Geração Z: conectados, criativos e adaptáveis


Novidades todos os dias e conexão obrigatória. Talvez você pense que estou falando dos seus filhos, mas na verdade, estas são apenas algumas das características mais marcantes da Geração Z. Ainda que criativos, adaptáveis e extremamente autênticos, os jovens que nasceram após o ano de 1995, são muito diferentes daqueles que chamamos de Millennials, ou Geração Y (nascidos entre 1980 e 1994), considerados altamente treinados e educados, preparados para liderar e ganhar o mundo fazendo história. Já os jovens da Geração Z, nasceram em meio a uma crise econômica, cresceram vendo seus pais cortar gastos, perder empregos e solucionar problemas. Os Zs preferem as relações humanas, gostam de se relacionar. Não ligam para gêneros, Aprenderam que sair de casa para trabalhar é motivador.

Popularmente chamados de Geração Tsunami, os jovens Zs estão habituados com a transparência, resultado da conectividade e instantaneidade que vivemos por causa da Internet. Buscam por sinceridade, por relações emocionais até mesmo com marcas e serviços. Mudam todo dia, principalmente seu vocabulário. Ser uma pessoa real é o mais importante para os Zs, que procuram seus ídolos naqueles mais semelhantes, acessíveis e que buscam por valores reais. Os jovens Zs estão sempre em busca de novas postagens, gostam de compartilhar seus looks, criam laços com seus amigos virtuais e entendem as relações das novas comunidades, novas moradias e gêneros. Ao contrário dos Millennials, os Zs são enérgicos, sabem valorizar suas escolhas de consumo e procuram sempre por boas oportunidades, pesquisando na rede e compartilhando informações.

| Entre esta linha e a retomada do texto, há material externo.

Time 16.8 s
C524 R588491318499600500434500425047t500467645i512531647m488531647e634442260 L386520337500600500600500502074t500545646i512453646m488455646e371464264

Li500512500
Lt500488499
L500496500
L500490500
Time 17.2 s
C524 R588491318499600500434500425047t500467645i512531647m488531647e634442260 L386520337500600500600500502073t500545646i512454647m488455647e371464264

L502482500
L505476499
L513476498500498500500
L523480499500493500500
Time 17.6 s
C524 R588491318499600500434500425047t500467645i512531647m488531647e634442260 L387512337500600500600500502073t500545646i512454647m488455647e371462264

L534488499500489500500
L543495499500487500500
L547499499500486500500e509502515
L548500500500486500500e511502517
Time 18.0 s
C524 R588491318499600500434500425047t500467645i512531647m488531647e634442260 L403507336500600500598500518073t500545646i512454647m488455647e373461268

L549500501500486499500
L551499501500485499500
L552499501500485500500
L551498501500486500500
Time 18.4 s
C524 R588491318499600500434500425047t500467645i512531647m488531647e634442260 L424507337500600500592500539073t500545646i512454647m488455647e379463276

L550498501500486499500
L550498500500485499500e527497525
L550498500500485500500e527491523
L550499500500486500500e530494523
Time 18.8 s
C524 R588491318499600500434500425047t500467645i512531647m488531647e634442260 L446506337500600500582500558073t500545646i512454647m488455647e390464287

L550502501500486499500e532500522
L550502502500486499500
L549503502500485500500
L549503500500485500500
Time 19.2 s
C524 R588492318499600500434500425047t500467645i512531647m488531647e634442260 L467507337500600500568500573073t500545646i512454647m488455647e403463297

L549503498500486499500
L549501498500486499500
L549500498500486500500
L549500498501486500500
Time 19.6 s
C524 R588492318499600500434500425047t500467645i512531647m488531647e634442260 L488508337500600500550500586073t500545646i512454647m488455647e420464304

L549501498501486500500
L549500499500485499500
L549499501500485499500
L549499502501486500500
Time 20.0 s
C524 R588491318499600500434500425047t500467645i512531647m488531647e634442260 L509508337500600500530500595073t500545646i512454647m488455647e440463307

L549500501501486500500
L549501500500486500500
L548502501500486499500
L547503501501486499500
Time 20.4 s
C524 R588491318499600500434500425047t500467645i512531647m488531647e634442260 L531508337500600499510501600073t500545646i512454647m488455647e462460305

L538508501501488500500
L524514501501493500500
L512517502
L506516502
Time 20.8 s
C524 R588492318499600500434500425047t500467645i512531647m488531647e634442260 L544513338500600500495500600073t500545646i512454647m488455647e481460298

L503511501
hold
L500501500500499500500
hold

A crítica e a contestação fazem parte do dia a dia dos Zs, habituados com as redes sociais e seu poder em resolver qualquer situação. Vídeos, fotos e aplicativos são tão corriqueiros em suas vidas que são levados a sério ao ponto de virarem profissão. Ser um youtuber e ter um canal para se expressar nunca foi tão importante! Pluralistas e engajados em ativismo e causas humanitários, a ideologia e crença dos Zs é evidente e latente e, estão sempre em busca de soluções através da comunicação e do conteúdo. O resultado é a grande quantidade de redes sociais e mídias à disposição dos jovens, para compartilhar e produzir qualquer tipo de informação.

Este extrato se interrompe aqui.